17. На третье нужно сказать, что меньшее – неверно: человек знает собственную природу не отличительно, не в деталях. Многие не уверены, является ли разум субстанцией или акциденцией.
18. Насчет удовлетворения стремления скажем, что по природе мы не знакомы с чем-то таким удовлетворяющим. Это очевидно на примере животного, никогда не насыщающегося, и все же нет ничего, что насытило бы его. Поэтому, хотя мы все время стремимся к чему-то, по природе нам не известно, естественно ли это стремление, как видно, что человек все время хочет есть[309], хотя это невозможно.
19. На то, что действующее ради какой-то цели знает ее, возразим, что существует действующее естественное и действующее свободное. Естественное действует целенаправленно, но не знает цели не иначе как в той мере, в которой им руководит вышестоящее действующее. Свободное же знает цель, но это знание сугубо абстрактно, из чего следует, что наслаждение отлично.
1. По второму пункту нужно разобраться, каково было мнение Аристотеля о блаженстве.

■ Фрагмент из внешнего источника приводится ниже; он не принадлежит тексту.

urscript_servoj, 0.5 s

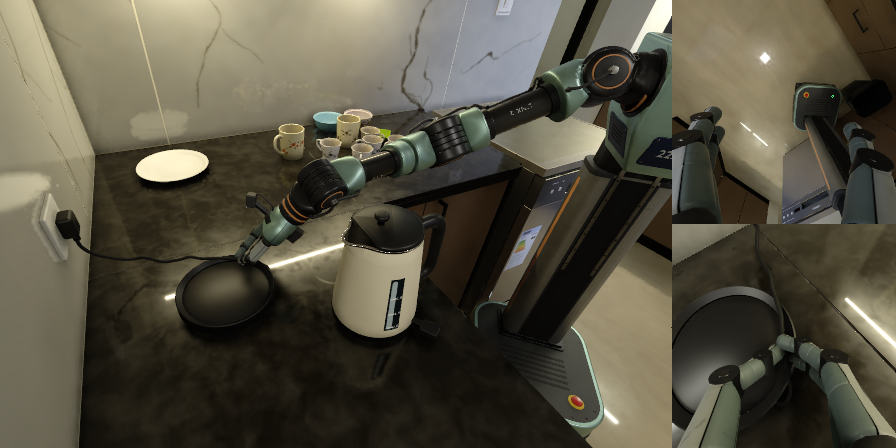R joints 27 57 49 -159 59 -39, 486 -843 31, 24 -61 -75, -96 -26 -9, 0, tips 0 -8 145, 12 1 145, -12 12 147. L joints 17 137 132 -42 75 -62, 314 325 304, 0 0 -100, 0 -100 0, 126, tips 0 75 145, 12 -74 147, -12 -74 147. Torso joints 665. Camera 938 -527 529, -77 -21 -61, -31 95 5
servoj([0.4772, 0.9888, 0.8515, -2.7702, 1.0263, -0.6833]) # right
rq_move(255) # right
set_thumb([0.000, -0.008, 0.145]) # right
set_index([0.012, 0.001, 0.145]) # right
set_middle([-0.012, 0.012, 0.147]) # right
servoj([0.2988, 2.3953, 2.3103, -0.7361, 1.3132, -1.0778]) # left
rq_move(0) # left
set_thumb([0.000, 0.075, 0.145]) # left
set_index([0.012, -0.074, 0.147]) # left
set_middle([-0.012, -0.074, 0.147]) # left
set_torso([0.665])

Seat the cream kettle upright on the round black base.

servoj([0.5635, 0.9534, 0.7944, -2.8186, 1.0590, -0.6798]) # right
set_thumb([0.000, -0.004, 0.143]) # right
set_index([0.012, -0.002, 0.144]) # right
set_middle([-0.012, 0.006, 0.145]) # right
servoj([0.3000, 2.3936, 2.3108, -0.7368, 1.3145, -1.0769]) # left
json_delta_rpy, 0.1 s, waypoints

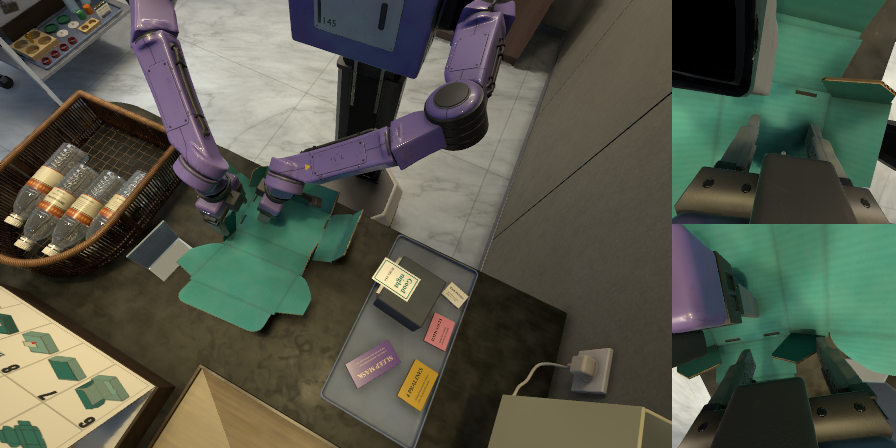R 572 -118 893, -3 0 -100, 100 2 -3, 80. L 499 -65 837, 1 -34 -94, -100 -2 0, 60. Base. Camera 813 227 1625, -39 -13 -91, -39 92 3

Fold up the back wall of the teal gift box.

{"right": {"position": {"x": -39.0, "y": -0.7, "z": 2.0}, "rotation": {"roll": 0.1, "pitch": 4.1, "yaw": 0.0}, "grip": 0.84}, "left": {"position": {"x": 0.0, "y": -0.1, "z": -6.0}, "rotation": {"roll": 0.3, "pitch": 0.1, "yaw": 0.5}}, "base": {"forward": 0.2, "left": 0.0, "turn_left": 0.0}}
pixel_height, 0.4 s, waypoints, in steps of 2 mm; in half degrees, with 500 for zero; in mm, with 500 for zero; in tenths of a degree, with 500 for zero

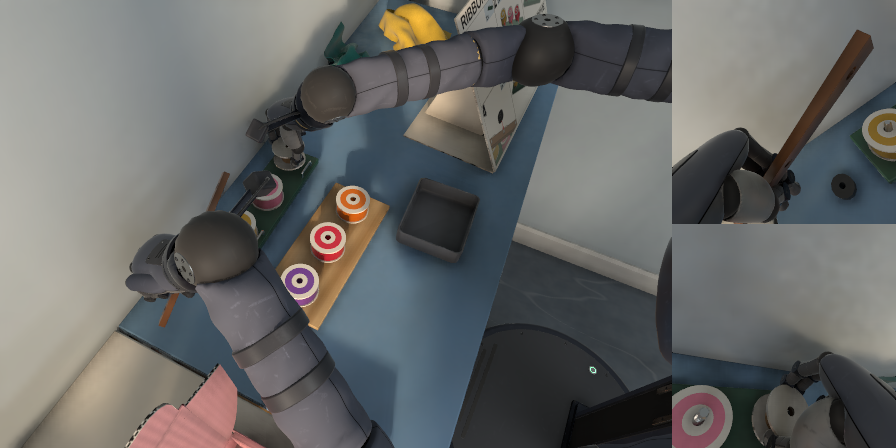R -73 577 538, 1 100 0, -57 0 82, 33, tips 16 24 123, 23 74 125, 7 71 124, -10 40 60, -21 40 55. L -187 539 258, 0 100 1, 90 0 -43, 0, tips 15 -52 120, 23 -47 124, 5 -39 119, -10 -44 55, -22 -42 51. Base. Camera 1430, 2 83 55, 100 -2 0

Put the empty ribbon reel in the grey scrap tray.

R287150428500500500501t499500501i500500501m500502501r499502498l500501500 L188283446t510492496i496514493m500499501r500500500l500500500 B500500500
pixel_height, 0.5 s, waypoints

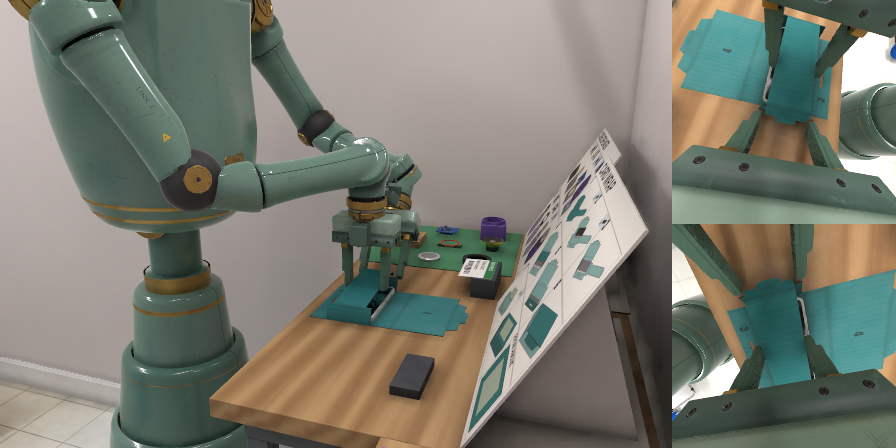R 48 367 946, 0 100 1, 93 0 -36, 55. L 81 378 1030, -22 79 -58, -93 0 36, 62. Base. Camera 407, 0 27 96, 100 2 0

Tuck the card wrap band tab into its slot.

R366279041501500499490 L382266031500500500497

2. Следует сказать, что он определяет, почему оно возможно и в чем состоит, в первой книге «Этики» в общих чертах и в десятой – конкретно. Но он имеет в виду не то блаженство, о котором мы здесь толкуем, состоящее в ясном видении и соответствующем ему наслаждении. Потому что, согласно Аристотелю, о первой субстанции невозможно получить иного знания, кроме чувственного. Это показывается у него и в первой книге «Первой аналитики», первой книге «Метафизики» и во многих местах «Физики». Такое познание не может быть указанного нами выше свойства, следовательно и т. д.

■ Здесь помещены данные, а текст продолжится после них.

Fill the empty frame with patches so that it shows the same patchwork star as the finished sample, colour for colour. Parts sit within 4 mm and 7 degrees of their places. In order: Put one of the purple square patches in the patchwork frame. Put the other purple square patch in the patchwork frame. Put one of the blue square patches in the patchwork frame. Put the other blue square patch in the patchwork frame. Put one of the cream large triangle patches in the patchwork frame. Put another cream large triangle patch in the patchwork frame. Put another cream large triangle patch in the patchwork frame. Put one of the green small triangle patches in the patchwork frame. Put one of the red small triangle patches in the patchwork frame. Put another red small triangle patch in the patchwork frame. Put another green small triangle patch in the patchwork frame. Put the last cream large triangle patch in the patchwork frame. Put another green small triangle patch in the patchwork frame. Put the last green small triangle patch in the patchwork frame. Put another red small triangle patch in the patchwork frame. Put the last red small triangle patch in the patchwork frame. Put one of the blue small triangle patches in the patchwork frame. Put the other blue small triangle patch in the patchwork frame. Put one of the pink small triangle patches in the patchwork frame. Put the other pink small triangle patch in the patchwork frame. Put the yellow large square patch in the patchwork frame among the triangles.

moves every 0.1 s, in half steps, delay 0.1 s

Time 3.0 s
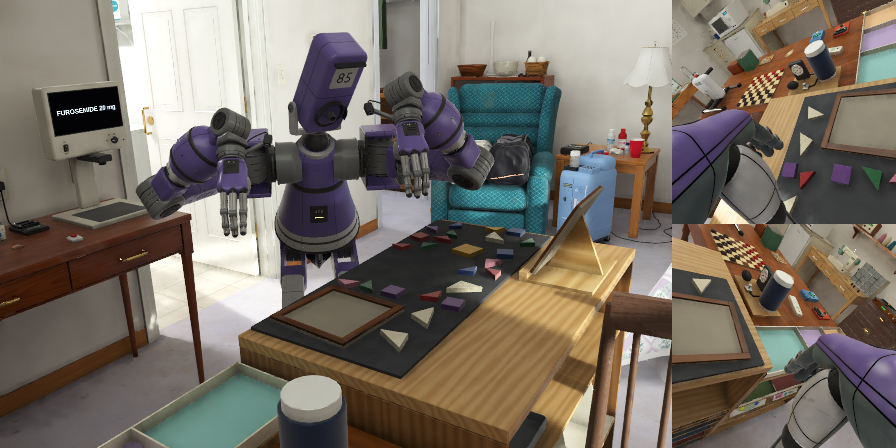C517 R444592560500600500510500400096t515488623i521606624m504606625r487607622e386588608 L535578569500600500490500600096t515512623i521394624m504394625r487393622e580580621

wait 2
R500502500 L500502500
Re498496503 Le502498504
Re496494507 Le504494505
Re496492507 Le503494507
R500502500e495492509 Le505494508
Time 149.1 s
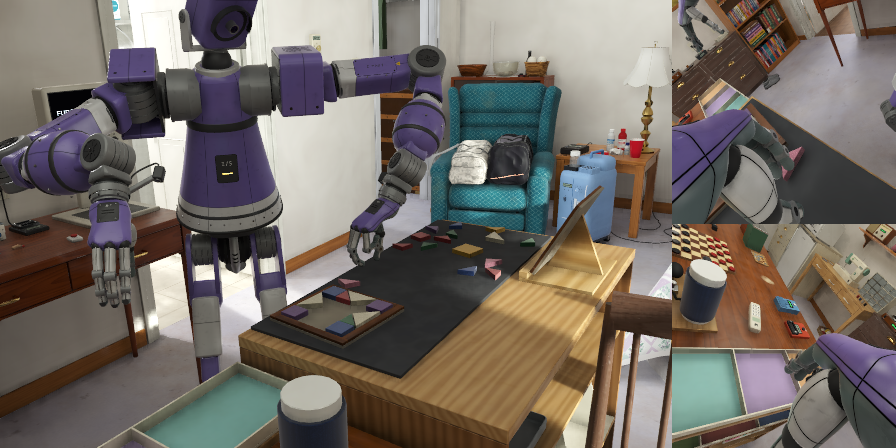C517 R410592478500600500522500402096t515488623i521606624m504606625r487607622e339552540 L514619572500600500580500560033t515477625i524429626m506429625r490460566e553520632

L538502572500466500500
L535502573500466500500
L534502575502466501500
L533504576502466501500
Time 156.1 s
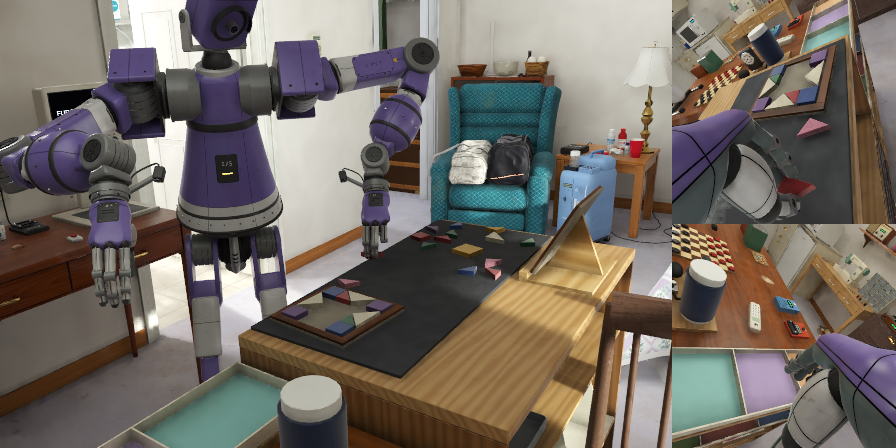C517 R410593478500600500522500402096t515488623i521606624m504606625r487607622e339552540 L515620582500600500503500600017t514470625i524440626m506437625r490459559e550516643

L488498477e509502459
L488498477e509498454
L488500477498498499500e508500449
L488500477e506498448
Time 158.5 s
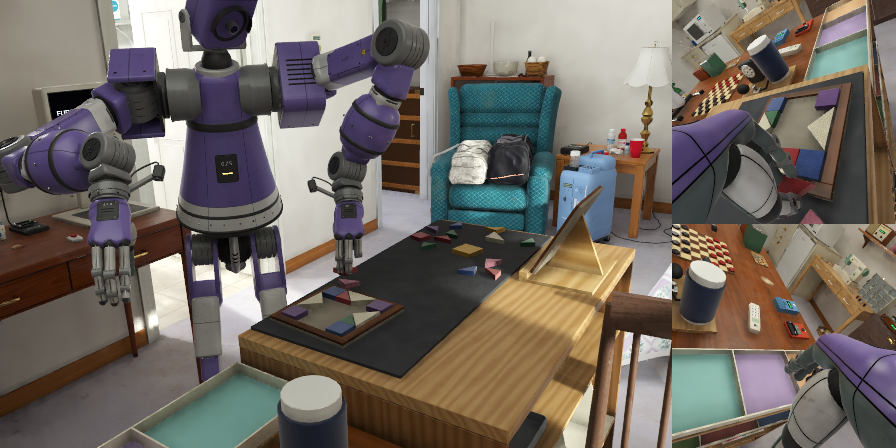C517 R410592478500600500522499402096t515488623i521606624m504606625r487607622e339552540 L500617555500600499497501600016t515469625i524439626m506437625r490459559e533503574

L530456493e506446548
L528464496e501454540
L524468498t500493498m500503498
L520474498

3. Далее, по Аристотелю, абстрагируясь от чувственно воспринимаемого, можно достичь лишь темного абстрактного знания, а значит и все наше знание, относящееся к первой субстанции, в общем сугубо темное. Получается, что и в описанном им блаженстве мы тоже блаженствуем лишь в общем и в темноте.

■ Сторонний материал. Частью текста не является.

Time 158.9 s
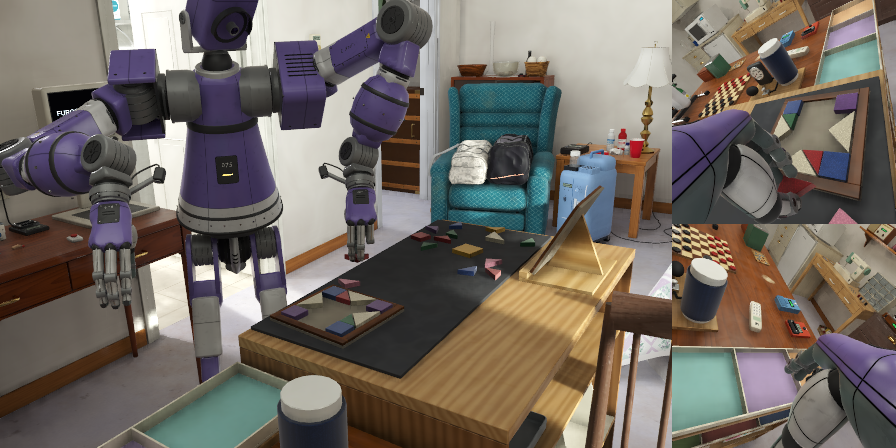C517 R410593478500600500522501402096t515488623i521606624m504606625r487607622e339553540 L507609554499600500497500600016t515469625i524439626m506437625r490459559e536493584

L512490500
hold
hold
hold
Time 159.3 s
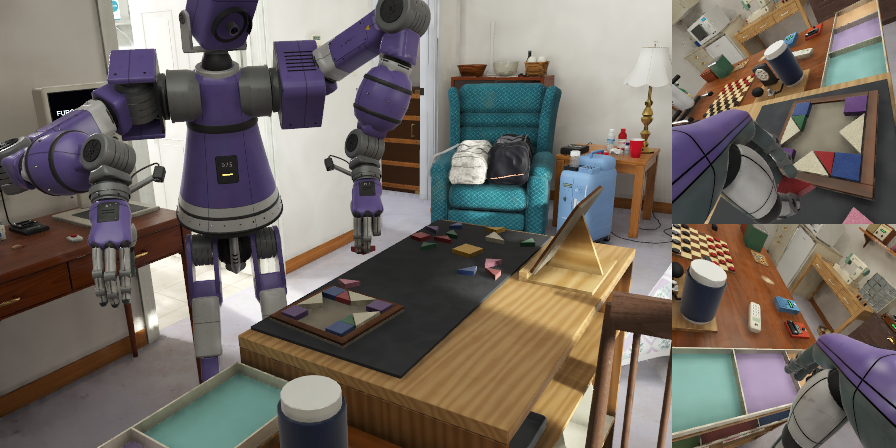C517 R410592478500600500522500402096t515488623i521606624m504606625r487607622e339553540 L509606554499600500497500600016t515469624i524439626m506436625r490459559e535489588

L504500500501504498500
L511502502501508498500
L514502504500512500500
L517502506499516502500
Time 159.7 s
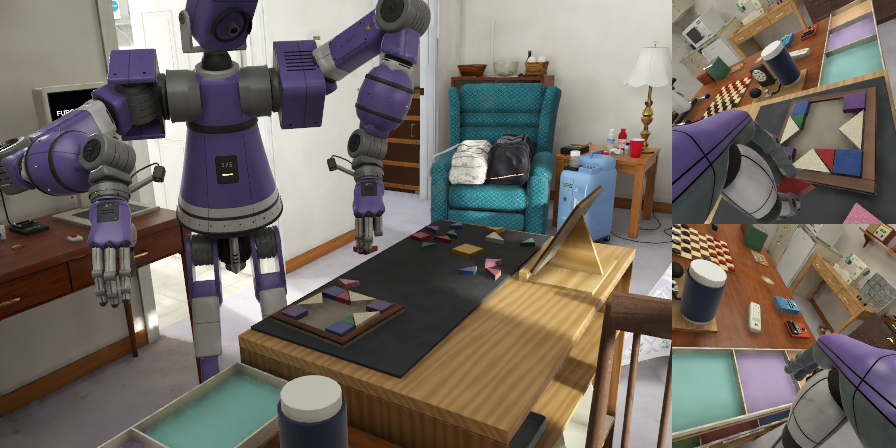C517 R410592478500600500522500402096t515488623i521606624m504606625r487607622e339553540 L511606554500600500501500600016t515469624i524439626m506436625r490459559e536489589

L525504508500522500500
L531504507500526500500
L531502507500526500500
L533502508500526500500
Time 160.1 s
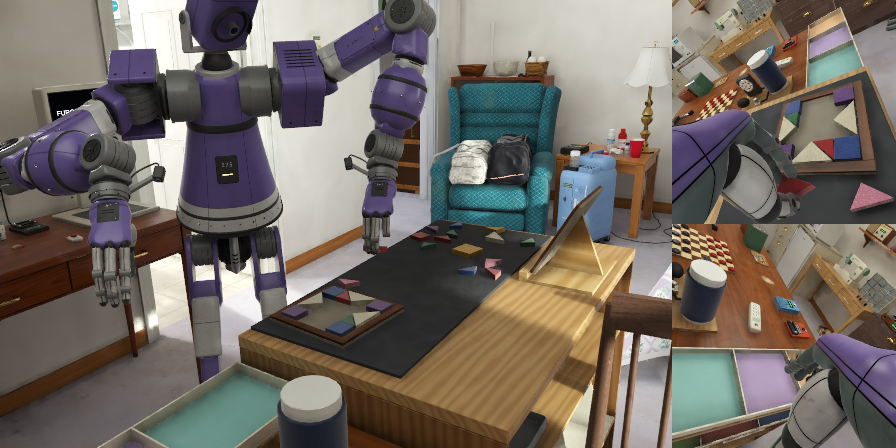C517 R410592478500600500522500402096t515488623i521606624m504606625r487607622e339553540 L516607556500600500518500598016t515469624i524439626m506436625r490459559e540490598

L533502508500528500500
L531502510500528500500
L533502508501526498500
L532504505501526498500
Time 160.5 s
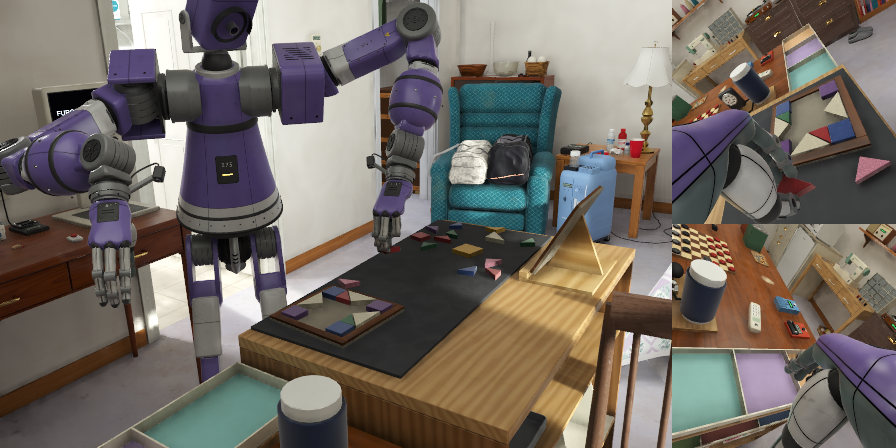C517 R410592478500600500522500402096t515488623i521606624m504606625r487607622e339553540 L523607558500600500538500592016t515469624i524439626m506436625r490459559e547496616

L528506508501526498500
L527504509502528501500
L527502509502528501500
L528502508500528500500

4. Счастье, описанное в десятой книге «Этики», достижимо в этой жизни. Неслучайно он говорит там же, что «счастье будет видом созерцания», что «будет нужда и во внешних благоприятных обстоятельствах», «чтобы тело было здорово, чтобы была пища и прочий уход»[310]. Ясно, что это относится лишь к этой жизни. 5. И еще: из слов (ex intentione) Философа непонятно, предполагал ли он наличие иной жизни помимо этой. В разных местах, например, во второй книге «О душе» и в двенадцатой «Метафизики» он, как кажется, выразился на этот счет туманно. Он ясен в том, что цель человека – в счастье, состоящем в созерцании первопричины и, следовательно, достижимом. Это счастье обязательно должно относиться к какому-то нашему состоянию, и на этот счет он выразился определенно: наше нынешнее состояние и никакое иное. Теперь ясно, что Аристотель никогда не говорил о счастье, коего чаем мы. Это подтверждается еще тем, что доказывать ему было нужно лишь то, что он мог постичь исходя из чувственного восприятия и наблюдения движения. Поскольку же чувства и движение подсказывали ему, что отдельные субстанции могут быть видимыми в мире не иначе, как в телесном движении, не видя их иначе, как в движении, порождаемом чувственными телами, он, основываясь на представлении о движении, в двенадцатой книге <«Метафизики»> предложил гипотезу, что бестелесные субстанции излишни. Потому он никогда не принимал, что душа остается после тела, но всегда уверял, что она предшествует телу.